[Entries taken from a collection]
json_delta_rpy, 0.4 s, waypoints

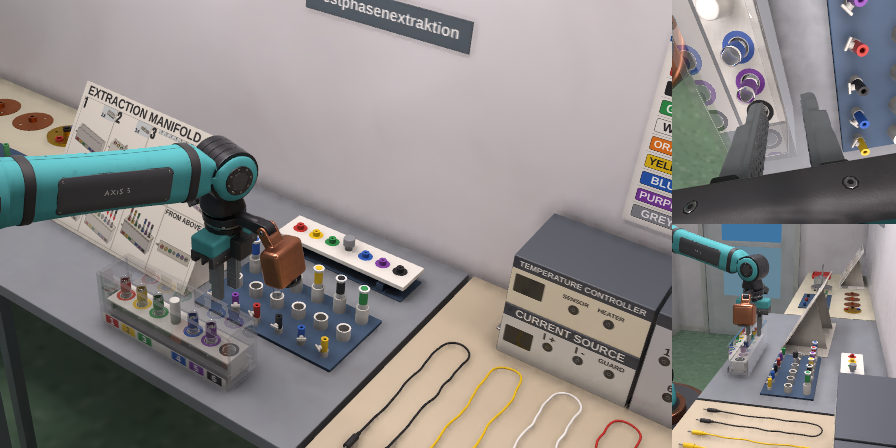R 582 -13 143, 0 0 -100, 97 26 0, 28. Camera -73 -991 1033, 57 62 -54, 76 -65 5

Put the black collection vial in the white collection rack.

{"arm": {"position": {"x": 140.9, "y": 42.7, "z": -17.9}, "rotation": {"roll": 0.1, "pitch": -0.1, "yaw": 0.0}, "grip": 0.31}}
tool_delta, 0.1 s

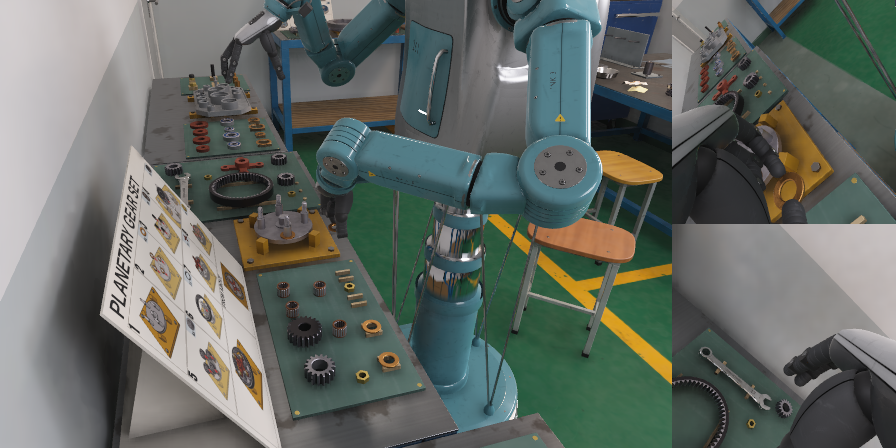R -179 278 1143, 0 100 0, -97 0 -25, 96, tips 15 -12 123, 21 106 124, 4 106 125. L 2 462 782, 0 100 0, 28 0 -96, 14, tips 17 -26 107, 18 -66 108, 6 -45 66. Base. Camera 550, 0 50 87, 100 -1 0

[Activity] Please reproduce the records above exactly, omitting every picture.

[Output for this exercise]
json_delta_rpy, 0.4 s, waypoints

R 582 -13 143, 0 0 -100, 97 26 0, 28. Camera -73 -991 1033, 57 62 -54, 76 -65 5

Put the black collection vial in the white collection rack.

{"arm": {"position": {"x": 140.9, "y": 42.7, "z": -17.9}, "rotation": {"roll": 0.1, "pitch": -0.1, "yaw": 0.0}, "grip": 0.31}}
tool_delta, 0.1 s

R -179 278 1143, 0 100 0, -97 0 -25, 96, tips 15 -12 123, 21 106 124, 4 106 125. L 2 462 782, 0 100 0, 28 0 -96, 14, tips 17 -26 107, 18 -66 108, 6 -45 66. Base. Camera 550, 0 50 87, 100 -1 0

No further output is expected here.